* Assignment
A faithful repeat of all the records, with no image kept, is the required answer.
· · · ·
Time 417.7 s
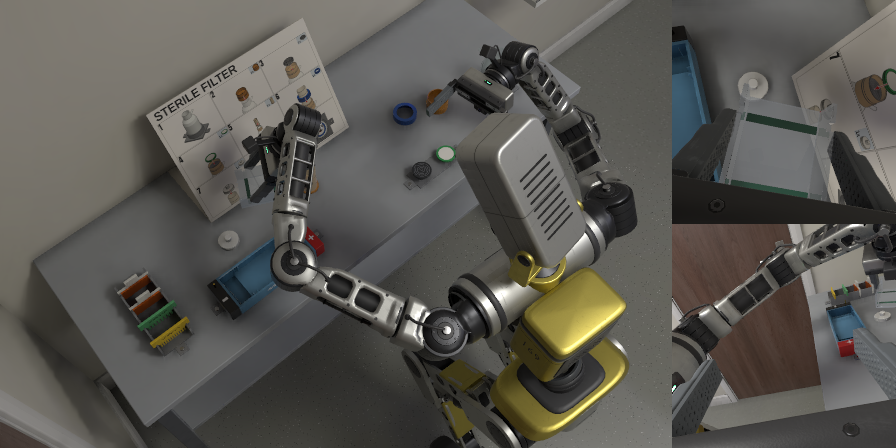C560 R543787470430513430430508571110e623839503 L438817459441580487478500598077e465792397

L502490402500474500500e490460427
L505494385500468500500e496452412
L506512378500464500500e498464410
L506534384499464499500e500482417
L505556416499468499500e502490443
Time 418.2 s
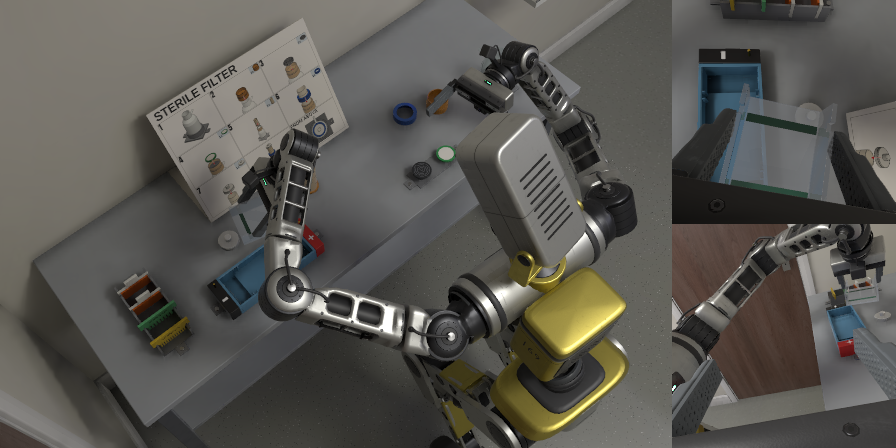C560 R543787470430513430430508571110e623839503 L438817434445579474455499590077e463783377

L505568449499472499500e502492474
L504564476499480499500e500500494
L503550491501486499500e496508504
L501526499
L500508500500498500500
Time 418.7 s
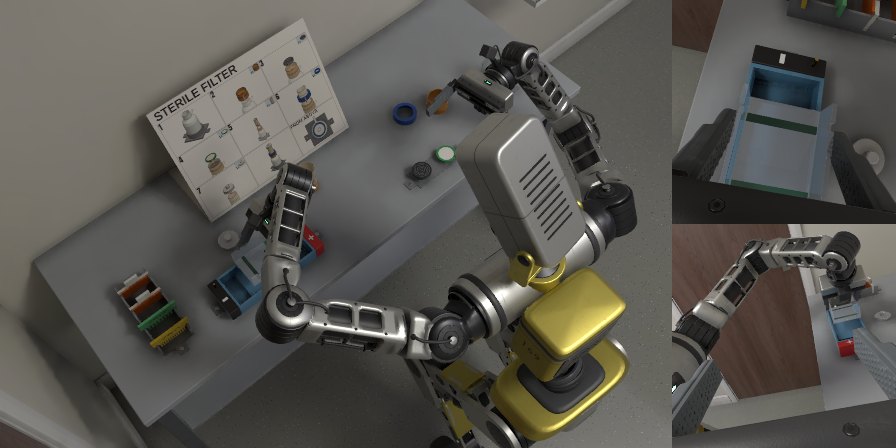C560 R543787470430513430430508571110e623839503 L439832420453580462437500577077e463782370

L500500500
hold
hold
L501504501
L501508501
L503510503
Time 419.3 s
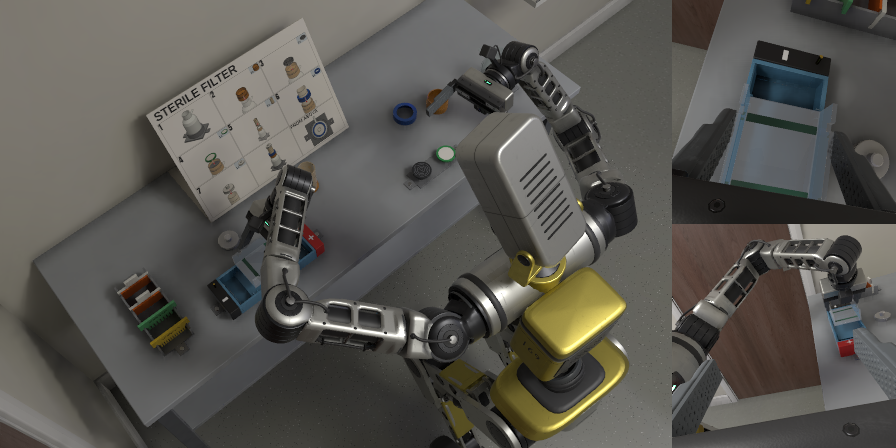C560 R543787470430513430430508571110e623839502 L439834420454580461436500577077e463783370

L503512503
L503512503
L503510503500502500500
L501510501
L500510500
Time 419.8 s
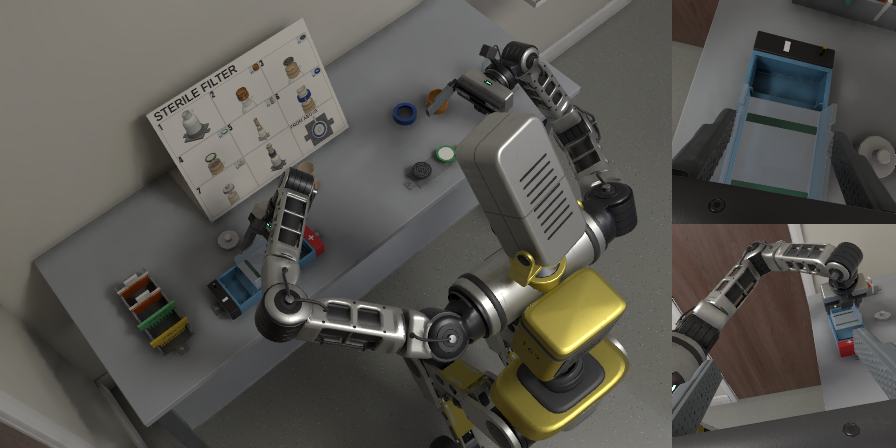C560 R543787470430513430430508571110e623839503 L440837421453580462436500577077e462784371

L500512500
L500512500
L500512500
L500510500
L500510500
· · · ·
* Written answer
Time 417.7 s
C560 R543787470430513430430508571110e623839503 L438817459441580487478500598077e465792397

L502490402500474500500e490460427
L505494385500468500500e496452412
L506512378500464500500e498464410
L506534384499464499500e500482417
L505556416499468499500e502490443
Time 418.2 s
C560 R543787470430513430430508571110e623839503 L438817434445579474455499590077e463783377

L505568449499472499500e502492474
L504564476499480499500e500500494
L503550491501486499500e496508504
L501526499
L500508500500498500500
Time 418.7 s
C560 R543787470430513430430508571110e623839503 L439832420453580462437500577077e463782370

L500500500
hold
hold
L501504501
L501508501
L503510503
Time 419.3 s
C560 R543787470430513430430508571110e623839502 L439834420454580461436500577077e463783370

L503512503
L503512503
L503510503500502500500
L501510501
L500510500
Time 419.8 s
C560 R543787470430513430430508571110e623839503 L440837421453580462436500577077e462784371

L500512500
L500512500
L500512500
L500510500
L500510500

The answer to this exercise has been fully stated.